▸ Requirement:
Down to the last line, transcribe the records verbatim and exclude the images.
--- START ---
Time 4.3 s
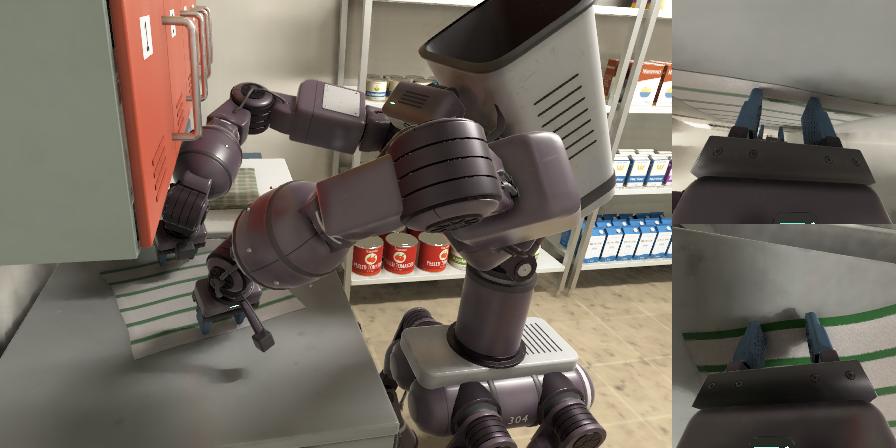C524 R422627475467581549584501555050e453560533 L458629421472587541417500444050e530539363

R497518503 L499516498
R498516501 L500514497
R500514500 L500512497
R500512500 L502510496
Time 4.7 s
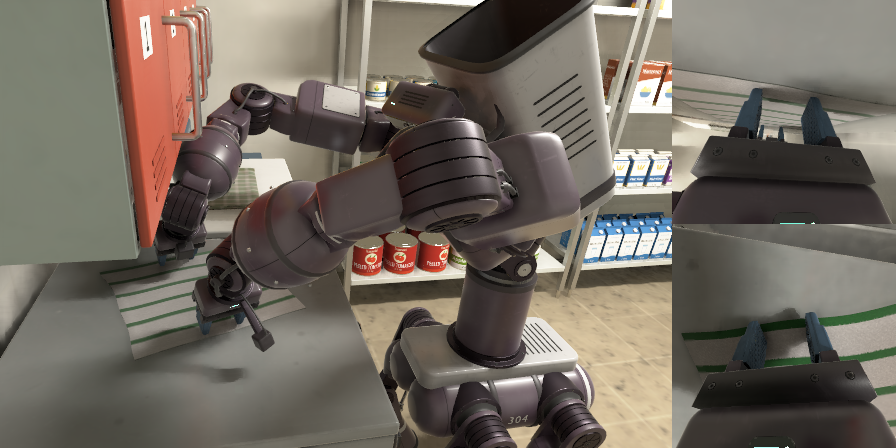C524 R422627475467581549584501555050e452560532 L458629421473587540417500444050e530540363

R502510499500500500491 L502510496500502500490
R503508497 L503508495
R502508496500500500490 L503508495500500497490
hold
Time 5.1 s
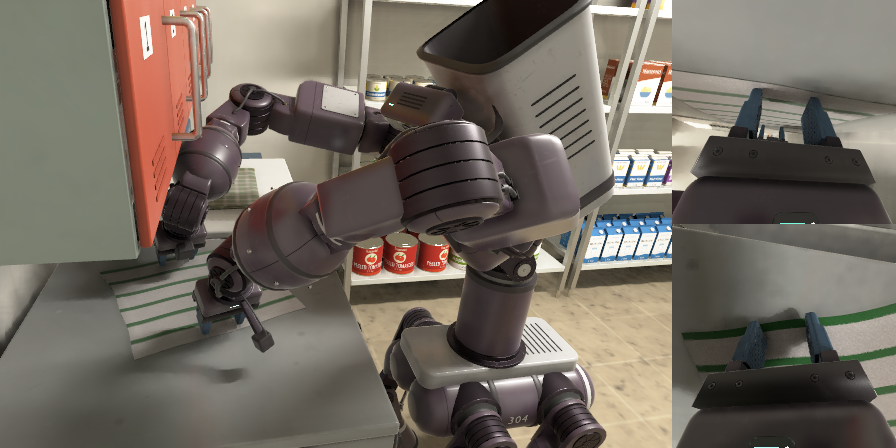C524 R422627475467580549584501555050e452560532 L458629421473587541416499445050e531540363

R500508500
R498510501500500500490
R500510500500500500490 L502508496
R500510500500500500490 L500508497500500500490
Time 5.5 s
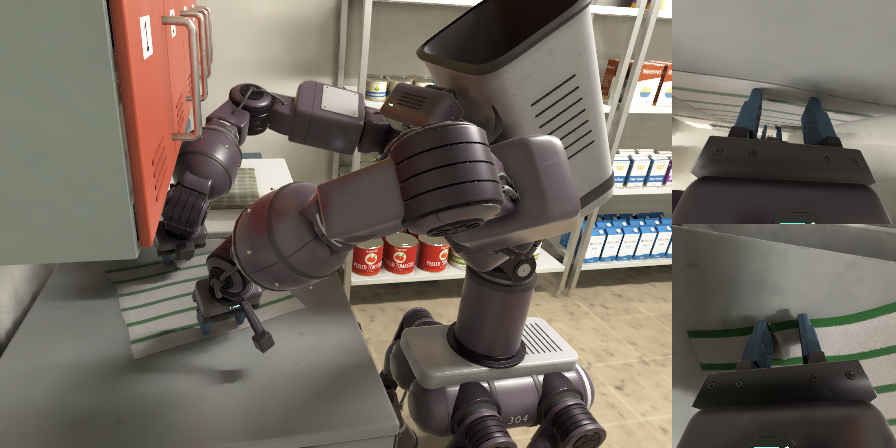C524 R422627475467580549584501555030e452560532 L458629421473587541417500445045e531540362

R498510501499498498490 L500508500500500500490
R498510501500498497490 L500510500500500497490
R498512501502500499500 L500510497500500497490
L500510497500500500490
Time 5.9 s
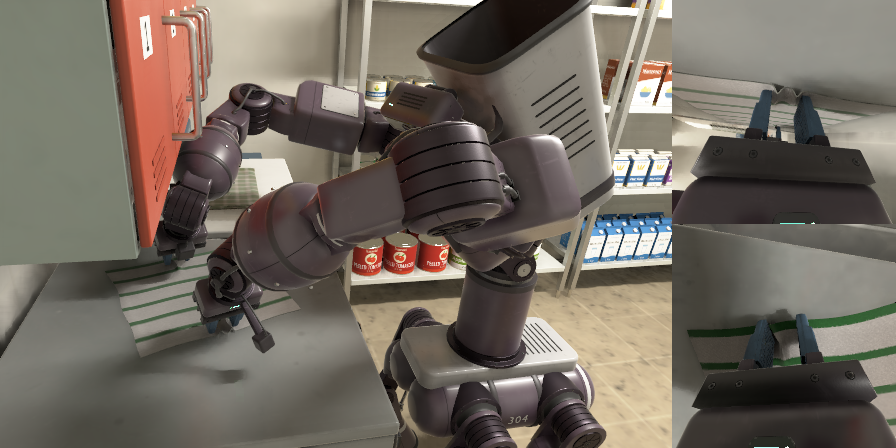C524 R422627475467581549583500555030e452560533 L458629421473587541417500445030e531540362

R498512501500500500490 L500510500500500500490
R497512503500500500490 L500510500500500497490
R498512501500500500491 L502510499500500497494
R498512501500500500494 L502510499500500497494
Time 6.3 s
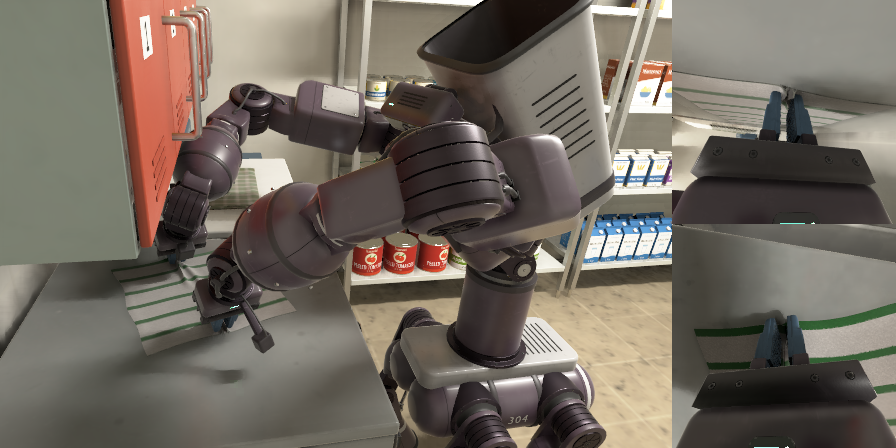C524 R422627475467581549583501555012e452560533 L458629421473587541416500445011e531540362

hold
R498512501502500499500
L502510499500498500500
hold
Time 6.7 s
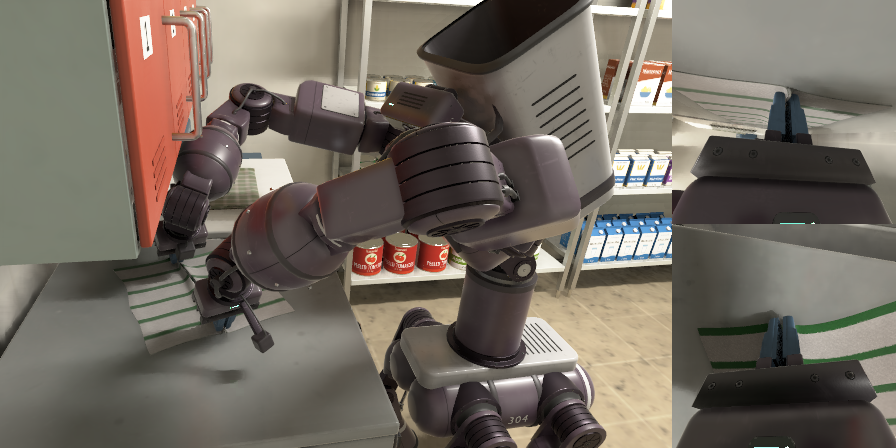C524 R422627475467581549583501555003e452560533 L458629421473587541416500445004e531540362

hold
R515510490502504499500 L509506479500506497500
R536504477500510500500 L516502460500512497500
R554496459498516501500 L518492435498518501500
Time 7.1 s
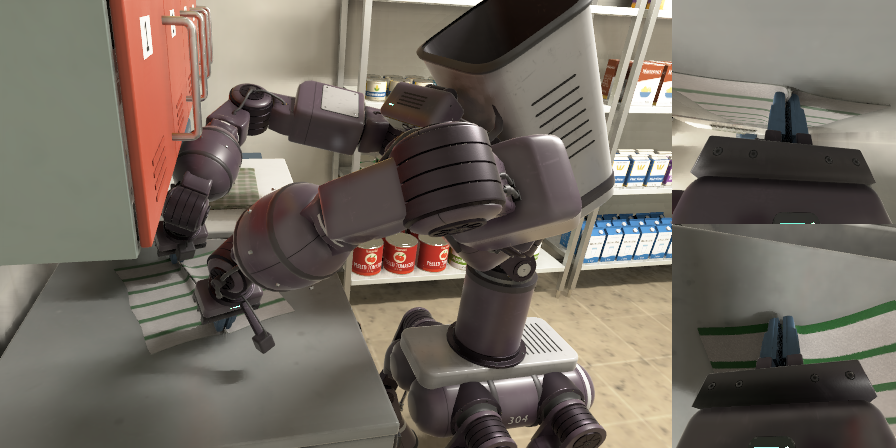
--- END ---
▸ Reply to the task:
Time 4.3 s
C524 R422627475467581549584501555050e453560533 L458629421472587541417500444050e530539363

R497518503 L499516498
R498516501 L500514497
R500514500 L500512497
R500512500 L502510496
Time 4.7 s
C524 R422627475467581549584501555050e452560532 L458629421473587540417500444050e530540363

R502510499500500500491 L502510496500502500490
R503508497 L503508495
R502508496500500500490 L503508495500500497490
hold
Time 5.1 s
C524 R422627475467580549584501555050e452560532 L458629421473587541416499445050e531540363

R500508500
R498510501500500500490
R500510500500500500490 L502508496
R500510500500500500490 L500508497500500500490
Time 5.5 s
C524 R422627475467580549584501555030e452560532 L458629421473587541417500445045e531540362

R498510501499498498490 L500508500500500500490
R498510501500498497490 L500510500500500497490
R498512501502500499500 L500510497500500497490
L500510497500500500490
Time 5.9 s
C524 R422627475467581549583500555030e452560533 L458629421473587541417500445030e531540362

R498512501500500500490 L500510500500500500490
R497512503500500500490 L500510500500500497490
R498512501500500500491 L502510499500500497494
R498512501500500500494 L502510499500500497494
Time 6.3 s
C524 R422627475467581549583501555012e452560533 L458629421473587541416500445011e531540362

hold
R498512501502500499500
L502510499500498500500
hold
Time 6.7 s
C524 R422627475467581549583501555003e452560533 L458629421473587541416500445004e531540362

hold
R515510490502504499500 L509506479500506497500
R536504477500510500500 L516502460500512497500
R554496459498516501500 L518492435498518501500
Time 7.1 s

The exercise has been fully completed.